ロゼットは、数日前にマーカスが会った時と何ら変わりのないような顔をしていた。今にも目を覚ましそうでもある。
マーカスとロゼットは若い頃からの仲であり、たまに城を訪れてロゼットと会ったりしていたのだ。
テンクウでトップレベルの魔導学院の長であるマーカスは、魔導では右に出る者はいないほどの知識と腕前を持ち、テンクウの中ではかなり高い地位にある。王と時々会っていても不思議ではない。
「王はなぜお亡くなりになられたのですか。」
マーカスが聞くと、グレイスは少し難しい顔をして、
「それが……はっきりとはわかってないのです。何人もの医師に見せたのですが、外傷もなければ内臓にも特に問題はなかったようで……ただ……」
「ただ?」
「心臓が…通常よりも少し黒くなっていたようです。」
「心臓が…?」
「ええ……しかし、それが直接の原因かどうかはわからないのです。そのような病気は今までに例が無いらしくて…。」
「…そうか…心臓が黒く……。」
マーカスはその場でじっと黙って何か考え事をし出した。
「いかがなされたのです?マーカス殿。」
グレイスが聞いた。
「いや……何かの書物で見た事があると思ってな。」
「本当ですか?ではやはり病気なのでしょうか。」
「私もよく覚えてないので何とも言えないが…。とにかく調べてみよう。」
「ありがとうございます。私達もせめて王が亡くなられた原因が特定できればいいと思っているので…。」
マーカスはゆっくりとうなずくと、スカウルの方に向き返った。
「王子、私は失礼させて頂きます。また葬儀の席でお会いしましょう。」
「ええ、わざわざ来て頂いてありがとうございます。……父の病気の件もお願いします。」
「私も準備に戻ります。王子は葬儀の準備を整えておいて下さい。」
グレイスはそう行って、マーカスと共に部屋を去っていった。
部屋に再び静かな時間が訪れる。
スカウルは椅子から立ち上がると、1人窓の外を静かに眺めた。太陽の光が眩しい。
「……これが父子で過ごす最後の時間ですね、父上。」
物も言わぬ自分の父親にスカウルは静かに話しかけた。
微笑を浮かべると、スカウルはまた窓の外をじっと眺めていた。
外では、街の人々が慌ただしく葬儀の準備をしていた。





その日の午後、テンクウの人々が一斉に城から真っ直ぐにのびる大通りの周りに集まっていた。

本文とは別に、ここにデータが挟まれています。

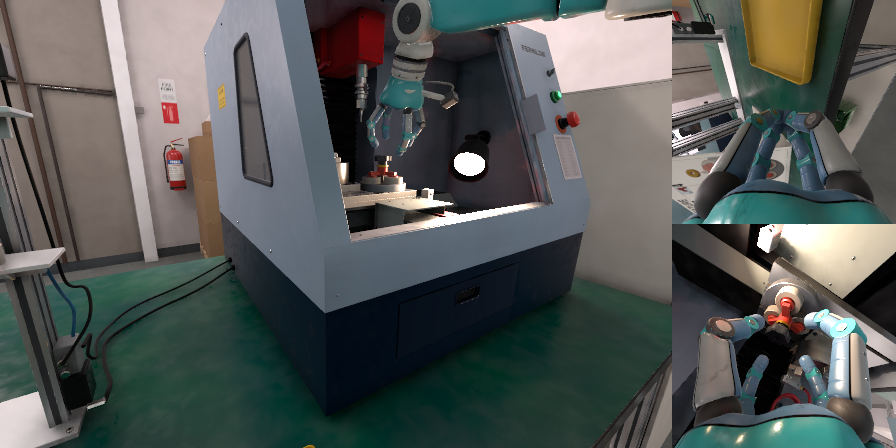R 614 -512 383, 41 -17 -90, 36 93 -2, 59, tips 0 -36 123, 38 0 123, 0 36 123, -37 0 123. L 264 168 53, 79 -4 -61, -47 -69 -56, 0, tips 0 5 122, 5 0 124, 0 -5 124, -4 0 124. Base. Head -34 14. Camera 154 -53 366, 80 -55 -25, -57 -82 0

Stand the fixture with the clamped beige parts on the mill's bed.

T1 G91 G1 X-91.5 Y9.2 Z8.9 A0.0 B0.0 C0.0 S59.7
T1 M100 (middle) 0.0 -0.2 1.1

国王の葬儀が執り行われる魔導地区の大聖堂まで行われることになっている葬列を見るためである。
ダグとデルガノもその人混みの中に紛れていた。
「もうすぐ始まるみたいだな。」
ダグはピンと背伸びをして、人混みの中から向こう側を見た。門のあたりでは兵士達が既に列を組んでいる。
先頭にいる背の高い男は、兵士長のグレイスだろう。
しばらくすると、音楽隊の奏でる悲しげなメロディーと共に葬列が動き出した。
人々のすすり泣く声の中、葬列は大通りに敷かれた赤い絨毯の上をゆっくりと進んでいく。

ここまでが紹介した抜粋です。